Forward-thinking hospitals and health systems are starting to recognize that palliative care services represent more than an end-of-life service line; palliative care concepts that are widely integrated can have positive impacts that ripple through all aspects of the institution and improve outcome metrics that administrators care about. If I were a hospital administrator, I would want the specialty team to spend no more than 50% of their time seeing consultations, and the other 50% working on elements of systems/culture change with a goal of improving the care of all patients with unmet palliative care needs, not just those fortunate enough to be referred for consultation. 6 Furthermore, I would change how palliative care clinicians are evaluated for productivity, from a system based on clinical patient volume and billing to one focused on culture change that brings about a true system of patient-centered care.
Systems change work includes educating our colleagues in generalist-level palliative care, developing screening pathways to identify patients with unmet needs, patient/family and community education, quality improvement processes, and establishment of standards, tools, and metrics to improve and measure patient-centered care.2,6 Granted, most palliative care clinicians today view themselves as clinicians first, rather than as agents for system change or education.

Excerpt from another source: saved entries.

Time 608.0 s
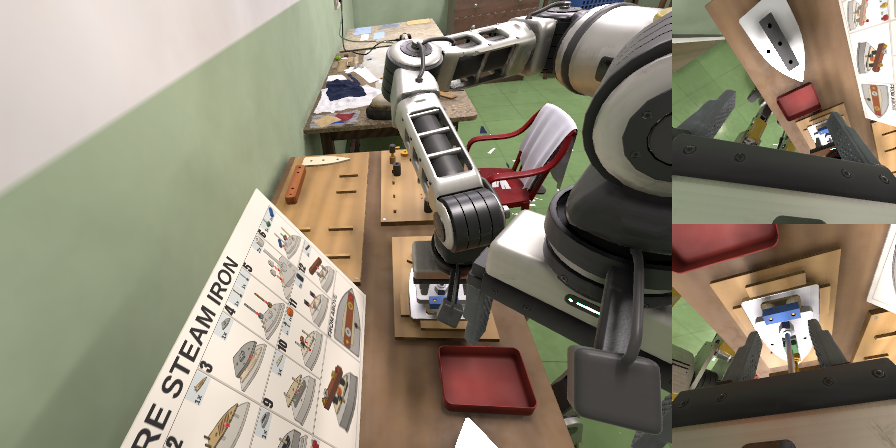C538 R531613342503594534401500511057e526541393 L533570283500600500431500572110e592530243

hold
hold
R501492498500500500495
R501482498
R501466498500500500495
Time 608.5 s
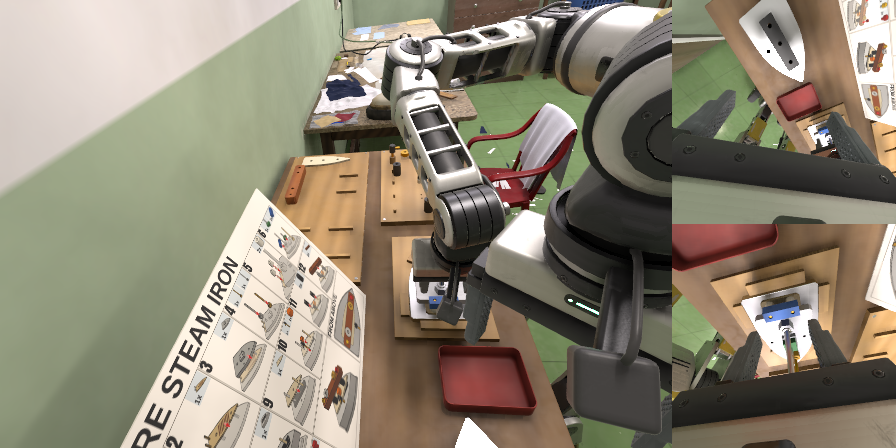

And yet, when I meet with teams, it is the lack of culture change (e.g., “Why did the emergency physician admit this dying patient to the intensive care unit” or “Why did this patient suffer for three days with severe pain before they called us?”) that is an ever-present source of team distress.
In the early days of our specialty, the vision of palliative care was that it could positively impact the cure at all costs culture of health care and help shift care from clinician-centered to patient-centered. Starting a specialty consultation service was viewed as one of many important building blocks in realizing this goal. To fully realize that early vision, specialist teams can continue their good clinical work, but also seek out opportunities to change the larger culture of care through systems change and education. As a first step, teams need to remind themselves that they have control over how they meet the increasing demands for their time and services through self and team care, defining the boundaries of their services, and strategic planning.